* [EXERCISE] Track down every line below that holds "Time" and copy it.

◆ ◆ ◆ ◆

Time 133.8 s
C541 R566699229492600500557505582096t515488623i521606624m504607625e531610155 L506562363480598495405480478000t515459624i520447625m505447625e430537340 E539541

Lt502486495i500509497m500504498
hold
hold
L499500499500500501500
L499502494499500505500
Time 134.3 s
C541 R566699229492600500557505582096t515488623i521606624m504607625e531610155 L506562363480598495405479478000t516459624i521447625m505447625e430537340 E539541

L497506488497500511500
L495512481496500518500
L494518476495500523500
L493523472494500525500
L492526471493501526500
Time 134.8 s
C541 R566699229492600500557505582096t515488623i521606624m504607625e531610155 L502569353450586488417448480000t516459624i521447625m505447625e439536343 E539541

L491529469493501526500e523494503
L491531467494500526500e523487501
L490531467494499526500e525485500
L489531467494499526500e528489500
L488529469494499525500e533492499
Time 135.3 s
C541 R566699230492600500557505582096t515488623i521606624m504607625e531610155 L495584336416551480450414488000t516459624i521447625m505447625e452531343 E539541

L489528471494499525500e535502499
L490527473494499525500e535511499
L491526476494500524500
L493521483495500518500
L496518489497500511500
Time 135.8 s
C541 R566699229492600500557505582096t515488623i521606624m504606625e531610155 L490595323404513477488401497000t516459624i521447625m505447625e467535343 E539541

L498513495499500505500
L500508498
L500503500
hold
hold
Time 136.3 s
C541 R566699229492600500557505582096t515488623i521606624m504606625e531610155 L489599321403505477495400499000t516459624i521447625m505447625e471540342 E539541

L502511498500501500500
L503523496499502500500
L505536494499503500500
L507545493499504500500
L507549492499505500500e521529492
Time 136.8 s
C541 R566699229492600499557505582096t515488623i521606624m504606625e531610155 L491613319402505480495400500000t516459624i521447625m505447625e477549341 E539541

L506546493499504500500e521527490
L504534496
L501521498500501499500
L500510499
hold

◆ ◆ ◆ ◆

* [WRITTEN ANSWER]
Time 133.8 s
Time 134.3 s
Time 134.8 s
Time 135.3 s
Time 135.8 s
Time 136.3 s
Time 136.8 s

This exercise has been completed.